There are three main methods used in welding:
- Conduction limited
- Continuous molten pool
- Key-hole welding
For all welding applications a key factor is the tooling to hold the components.. In general the pieces to be welding should be in good contact and good quality tooling makes this consistently possible.
One area of the process tooling specific to welding is the provision of a gas shielding. For spot and simple seam welding the arrangement can be as basic as a pipe feeding an inert gas (such as argon) to the weld point. However more complex design may be necessary for more critical applications.
Conduction limited welding
This is most common form of laser welding where size and shape of the weld is determined by the thermal characteristics of the materials used. This is normally the type of weld produced when a spot weld is formed. The key feature of conduction limited welding is that each spot weld solidifies before the next spot arrives. The reaction of the material with energy is very rapid, usually being fractions of a millisecond with the laser pulse being several milliseconds. This process requires a high power within the laser pulse.
At the beginning of the pulse, energy is partially reflected and partially absorbed. The energy in the rest of the pulse is absorbed and conducted downwards through the material. The higher peak power, generally the deeper the penetration. As peak power continues to increase, vapourisation begins to occur and a vapour cavity is formed with the molten pool further increasing the penetration. Peak power must not vaporise too much of the material.

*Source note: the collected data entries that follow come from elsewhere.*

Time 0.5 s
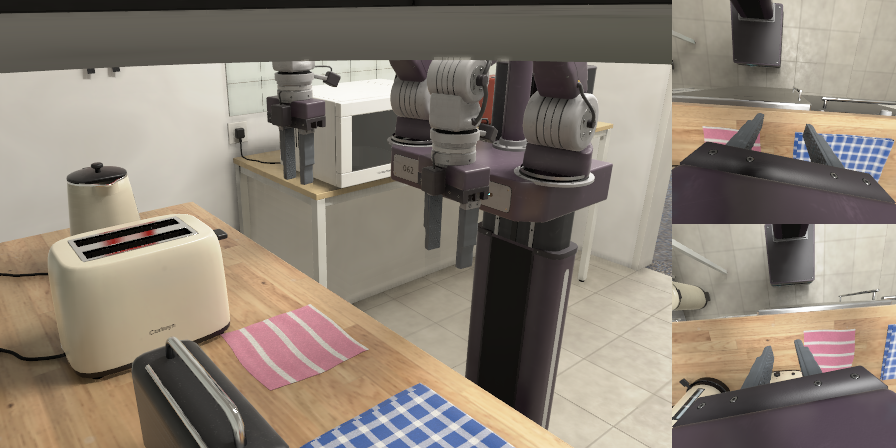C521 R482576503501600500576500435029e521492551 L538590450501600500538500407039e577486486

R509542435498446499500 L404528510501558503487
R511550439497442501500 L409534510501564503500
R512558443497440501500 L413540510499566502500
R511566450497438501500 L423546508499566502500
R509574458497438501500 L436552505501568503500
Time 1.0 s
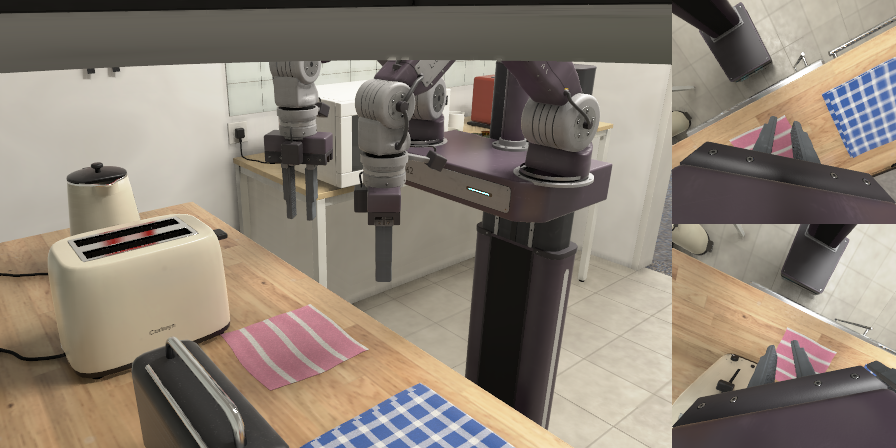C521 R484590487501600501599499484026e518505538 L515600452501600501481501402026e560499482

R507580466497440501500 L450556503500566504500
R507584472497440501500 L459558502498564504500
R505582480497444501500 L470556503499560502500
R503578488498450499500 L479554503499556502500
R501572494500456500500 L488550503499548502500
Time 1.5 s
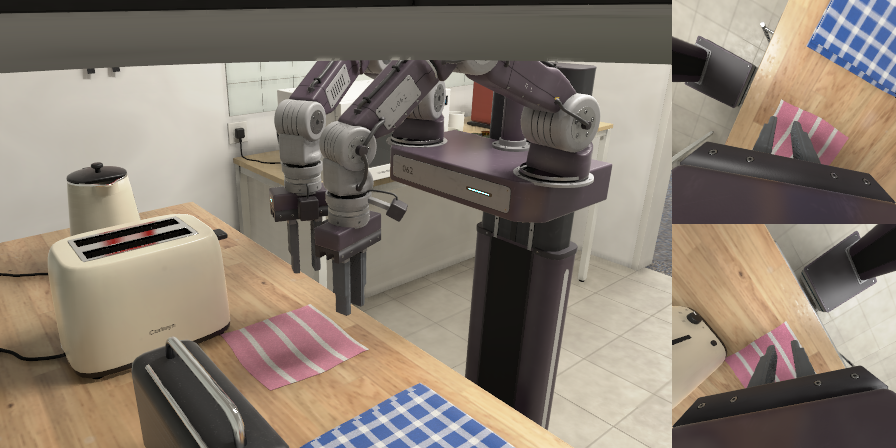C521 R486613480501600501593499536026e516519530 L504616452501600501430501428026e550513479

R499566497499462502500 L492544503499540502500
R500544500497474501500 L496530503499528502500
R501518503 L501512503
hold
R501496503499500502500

In thin materials, the weld along a seam consists of a series of overlapping spot welds. Conduction limited welding is effected by the reflectivity of the material so when individual spot welds are overlapped the energy of the laser pulses will be absorbed more effectively. This results in reduced laser power being need, the amount dependant on the percentage overlap. Provided the individual spots overlap at the interface between the tow base pieces, the weld should be hermetic unless there is porosity or cracking.
Continuous molten pool welding
This welding method requires sufficient average power so that the hear dissipation from the weld zone is matched by the hear input. Once the weld has been commenced, the material in the weld area does not sool down. This method of welding may be difficult when using thin materials as the hear below the weld pool cools rapidly. The process makes use of the change of reflectivity of a material when heated. As the materials does onto cool down between each laser pulse when a pulsed laser is used, a dn as the pulses overlap by a high per centage, the absorption is significantly improved.
Welding speed can be higher that the conduction limited method but the type of resultant weld still depends on several factors. The width of the weld is related to the speed of welding. However width is also dependant on the spot of the focussed beam as well as pulse energy, average power, etc.
The shape of the weld is different to the conduction limited weld. It tends to be ‘U’ shaped rather than a ‘V’. There is greater mixing of the materials. When using a pulsed laser, as the weld pool remains molten the actions of the pulses is to agitate the pool. Also the gas generated during the process has a longer time to escpae giving lower porosity.
Key-hole welding
High intensities are required to allow the formation of a narrow hole in the material. Inside the hole a ‘plasma’ us formed, that couples in the laser beam, transferring energy to the surrounding material. Thus there is a zone of molten metal around the plasma filled hole. The weld is formed as the plasma moves on leaving the residue material to solidify.
With this method, penetration is increased relative to the width fo the weld, resulting in a narrow weld with limited heat affected zone (HAZ) around the weld. The process can only be used with relatively thick materials and the fit-up must be better than for other forms of welding. Laser power is generally high in order to maintain the key-hole.
Shielding gas
Often a shield gas is required at the weld area to prevent oxidisation with argon being commonly used. Individual applications vary widely making the choice of the gas and its method of delivery important. Some application use nitrogen, helium or hydrogen.
Optimising the welding parameters
Optimisation for adequate weld properties and consistency of process can be difficult. The optimisation process requires to approached systematically and with discipline to ensure a balance of process quality and process speed whilst minimising the operational costs.
Process problems to be addressed:
- Porosity and voids
- Cracking within the weld
- Cracking in the join centre line
- Cracking in the heat affected zone
- Lack of fusion
- End point craters
- Uneven top bead
- Undercutting
- Slump of the weld surface
- Contamination